Tous lui prêtèrent attention. Wilson avait vu juste, ce militaire obsédé par la religion (une passion qu’il n’obligeait personne à partager) bénéficiait du respect de tous les cosmonautes.
— Nous devons avant tout veiller à ne pas perdre l’esprit d’équipe acquis au cours de l’année écoulée. À ce stade, une élection contestée ne pourrait que nous diviser. En outre, ce n’est ni important ni nécessaire. Quelle que soit l’identité de notre chef, ou de nos chefs, chacun de nous connaît son travail et le fera consciencieusement.

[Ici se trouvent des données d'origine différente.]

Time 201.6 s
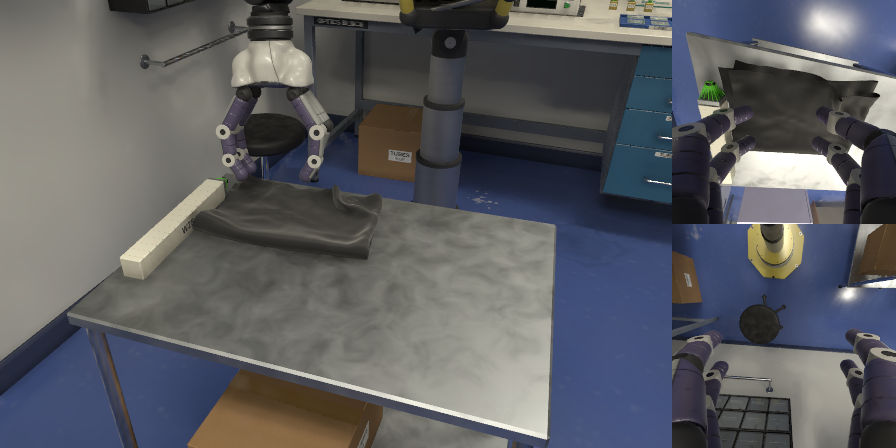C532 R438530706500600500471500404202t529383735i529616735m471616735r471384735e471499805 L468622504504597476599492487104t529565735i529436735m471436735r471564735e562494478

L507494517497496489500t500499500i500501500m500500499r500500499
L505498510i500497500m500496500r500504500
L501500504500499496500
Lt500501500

Des hochements de tête approuvèrent ses propos.
— J’ignore ce que nous devrons faire une fois dans Rama, ajouta-t-il. Ma formation me permet de m’occuper des deux vaisseaux du module Newton, de jauger une menace militaire éventuelle et de servir d’agent de liaison à bord. Mais je ne suis pas qualifié pour assumer la responsabilité de cette expédition.
Reggie Wilson allait pour l’interrompre mais il continua sur sa lancée.
— En conséquence, je soutiens la proposition de Heilmann et de Brown et propose de reprendre au plus tôt notre mission… autrement dit l’exploration de ce léviathan extraterrestre venu des étoiles.
* * *
À la fin de la réunion les deux nouveaux chefs annoncèrent qu’une ébauche du projet de première sortie serait présentée le lendemain matin. Nicole retourna dans sa cabine. Elle s’arrêta en chemin pour frapper à la porte de Janos Tabori. Son assistant ne répondit pas. Elle frappa encore et l’entendit crier :
— Qui est là ?
— C’est moi, Nicole.
— Entrez.
Elle fut surprise par le froncement de sourcils de l’homme allongé sur le petit lit.
— Que vous arrive-t-il ? s’enquit-elle.
— Oh, ce n’est rien ! Une simple migraine.
— Avez-vous pris quelque chose ?
— Non. C’est sans gravité. Que puis-je pour vous ? Il avait posé cette question sur un ton agressif.
Nicole en resta déconcertée. Elle aborda la raison de sa visite avec circonspection.